Of my relatively small collection of quasi-regular blogchecks, not a soul has yet to mention this particular hot-topic-du-jour: and I’m curious. So have at it, folks, be it by email, comment, or personal beratements (which may or may not involve trout and wet noodles). Net Neutrality. Go.

CNET Full Coverage
Snopes.com Article


[TX Rep. Joe, GOP] Barton … pressured his fellow GOP members to vote against Markey’s amendment…Net neutrality is “still not clearly defined,” Barton said. “It’s kind of like pornography: You know it when you see it.”

…And that, my friends, is what bothers the hell out of dear ol’ Sara. Sure, our intrinsic libertarian-esque leanings would generally tend towards the whole “ohh, keep the gummint’s hand’s OFF: Legislation of any type = TEH DEBAL!” — but this is a horse of a different color. Aside from the fact that his statement as a whole pisses me off in the first place (but that’s an entirely seperate ramble…); without base legislation to start with, who’s to make that call of “knowing it when we see it” — on either extremist side of the line? As nice as they’ve played thus far, I really don’t want to leave the call in the hands of the almighty Telcos for all eternity: nor do I want to leave it in Mr. Barton’s hands, either.

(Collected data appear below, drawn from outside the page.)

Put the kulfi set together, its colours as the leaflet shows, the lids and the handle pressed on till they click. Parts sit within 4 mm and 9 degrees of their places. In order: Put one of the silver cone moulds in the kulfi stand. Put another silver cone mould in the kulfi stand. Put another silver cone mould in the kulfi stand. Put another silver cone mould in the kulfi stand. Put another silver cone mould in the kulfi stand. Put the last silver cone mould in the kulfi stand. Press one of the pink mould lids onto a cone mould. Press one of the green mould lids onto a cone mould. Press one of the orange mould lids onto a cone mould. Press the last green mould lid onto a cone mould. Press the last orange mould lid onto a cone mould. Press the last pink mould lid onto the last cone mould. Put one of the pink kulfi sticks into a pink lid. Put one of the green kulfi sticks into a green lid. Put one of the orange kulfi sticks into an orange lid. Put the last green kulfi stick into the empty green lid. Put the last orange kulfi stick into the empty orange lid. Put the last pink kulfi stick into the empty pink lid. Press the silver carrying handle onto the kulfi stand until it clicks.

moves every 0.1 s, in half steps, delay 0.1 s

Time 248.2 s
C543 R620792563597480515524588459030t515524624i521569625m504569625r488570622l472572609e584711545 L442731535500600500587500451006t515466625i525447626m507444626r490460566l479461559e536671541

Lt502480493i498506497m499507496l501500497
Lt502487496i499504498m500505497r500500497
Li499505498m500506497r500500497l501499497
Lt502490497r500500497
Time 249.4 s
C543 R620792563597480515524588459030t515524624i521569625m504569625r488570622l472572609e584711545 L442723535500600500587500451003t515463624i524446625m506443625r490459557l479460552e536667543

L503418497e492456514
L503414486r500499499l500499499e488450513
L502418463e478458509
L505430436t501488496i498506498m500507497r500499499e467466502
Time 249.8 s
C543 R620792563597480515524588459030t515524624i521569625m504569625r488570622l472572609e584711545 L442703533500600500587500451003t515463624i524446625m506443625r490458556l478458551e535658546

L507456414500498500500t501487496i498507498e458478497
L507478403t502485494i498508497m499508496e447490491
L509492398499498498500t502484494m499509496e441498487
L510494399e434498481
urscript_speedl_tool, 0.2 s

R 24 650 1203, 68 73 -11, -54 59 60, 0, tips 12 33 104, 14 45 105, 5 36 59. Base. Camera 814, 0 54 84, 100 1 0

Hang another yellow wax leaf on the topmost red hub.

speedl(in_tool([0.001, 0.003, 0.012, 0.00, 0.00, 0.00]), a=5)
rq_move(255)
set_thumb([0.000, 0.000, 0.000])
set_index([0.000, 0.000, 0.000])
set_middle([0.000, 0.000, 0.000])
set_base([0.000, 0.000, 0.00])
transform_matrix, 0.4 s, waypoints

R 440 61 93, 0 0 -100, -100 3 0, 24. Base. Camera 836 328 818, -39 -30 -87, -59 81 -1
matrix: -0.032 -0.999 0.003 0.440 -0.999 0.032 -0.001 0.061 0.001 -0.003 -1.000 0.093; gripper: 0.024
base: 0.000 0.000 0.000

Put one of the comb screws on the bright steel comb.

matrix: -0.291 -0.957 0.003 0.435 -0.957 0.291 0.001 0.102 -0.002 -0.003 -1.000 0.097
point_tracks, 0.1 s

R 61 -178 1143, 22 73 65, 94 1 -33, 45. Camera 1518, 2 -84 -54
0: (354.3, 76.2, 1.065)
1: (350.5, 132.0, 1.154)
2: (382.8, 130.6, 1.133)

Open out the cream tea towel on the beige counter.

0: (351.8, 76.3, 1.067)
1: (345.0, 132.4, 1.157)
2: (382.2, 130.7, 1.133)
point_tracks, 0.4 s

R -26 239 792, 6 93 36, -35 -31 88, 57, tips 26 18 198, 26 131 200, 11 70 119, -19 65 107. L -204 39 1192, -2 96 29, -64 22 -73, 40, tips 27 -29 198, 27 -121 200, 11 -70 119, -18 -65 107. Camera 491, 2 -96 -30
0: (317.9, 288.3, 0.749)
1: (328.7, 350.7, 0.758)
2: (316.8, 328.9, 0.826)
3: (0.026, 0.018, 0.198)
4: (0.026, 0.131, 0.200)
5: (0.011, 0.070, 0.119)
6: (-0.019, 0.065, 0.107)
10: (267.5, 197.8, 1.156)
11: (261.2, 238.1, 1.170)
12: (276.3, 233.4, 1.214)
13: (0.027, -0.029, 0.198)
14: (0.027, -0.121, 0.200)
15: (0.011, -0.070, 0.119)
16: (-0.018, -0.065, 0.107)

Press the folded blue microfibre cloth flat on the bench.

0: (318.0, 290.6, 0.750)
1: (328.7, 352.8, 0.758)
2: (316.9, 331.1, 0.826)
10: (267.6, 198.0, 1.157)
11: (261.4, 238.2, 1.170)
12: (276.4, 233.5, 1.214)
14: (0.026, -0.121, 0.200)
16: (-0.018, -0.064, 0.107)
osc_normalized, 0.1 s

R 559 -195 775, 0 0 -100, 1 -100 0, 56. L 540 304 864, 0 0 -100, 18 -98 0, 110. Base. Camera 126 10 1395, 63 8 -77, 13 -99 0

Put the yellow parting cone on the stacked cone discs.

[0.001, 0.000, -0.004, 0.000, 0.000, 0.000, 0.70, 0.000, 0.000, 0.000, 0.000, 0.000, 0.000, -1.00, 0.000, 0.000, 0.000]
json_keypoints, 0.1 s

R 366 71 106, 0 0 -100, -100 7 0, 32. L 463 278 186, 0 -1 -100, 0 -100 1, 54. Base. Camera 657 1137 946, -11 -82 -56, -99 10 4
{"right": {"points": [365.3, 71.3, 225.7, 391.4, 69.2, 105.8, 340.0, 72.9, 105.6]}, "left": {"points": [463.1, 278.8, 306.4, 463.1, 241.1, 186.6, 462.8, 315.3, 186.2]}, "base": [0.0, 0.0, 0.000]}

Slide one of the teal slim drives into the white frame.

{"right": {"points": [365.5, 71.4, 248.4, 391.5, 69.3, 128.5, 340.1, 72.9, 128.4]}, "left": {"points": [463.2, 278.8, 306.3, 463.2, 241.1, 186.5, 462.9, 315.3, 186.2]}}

Granted, I have to agree with the Good Rep on one point: cases are being overstated, and dangers exaggerated.


Barton argued that Net neutrality proponents were overstating their case and exaggerating the dangers of a more laissez-faire approach. “I don’t think all the Draconian things they (predict) will happen if we don’t adopt their amendment,” he said.

“I’m concerned about e-mails being blocked from advocacy groups, of all sides,” said Jan Schakowsky, an Illinois Democrat who supported the amendment. “I’m concerned about start-ups that may be shut down.”

Amendment proponents who are going all-out for Neutrality are using all sorts of layman scare tactics to add to their supporters: the honest affects this will have on the average user, at least within a limited time frame, are nothing like the “OMGZ TEH INTARWEB WILL BECOME CENSORED!!!11eleven” effect that is being touted.

Nevertheless: the fact remains that what concerns me most — what scares the everliving shite out of me most — is the fact that The Powers That Be seem completely oblivious to the inevitable repurcussions of allowing the “nice” telcos to lay out their own, individual, guidelines. As a small-town chick, forced to jump through a singular hoop for my beloved broadband, I don’t really hold much stock in the (actual, overheard) argument of “well, if you think it’s that bad, then just boycott the big telcos” (gee thanks; try a traceroute someday, moran).

And so we wait. We watch. And we wonder what the future holds.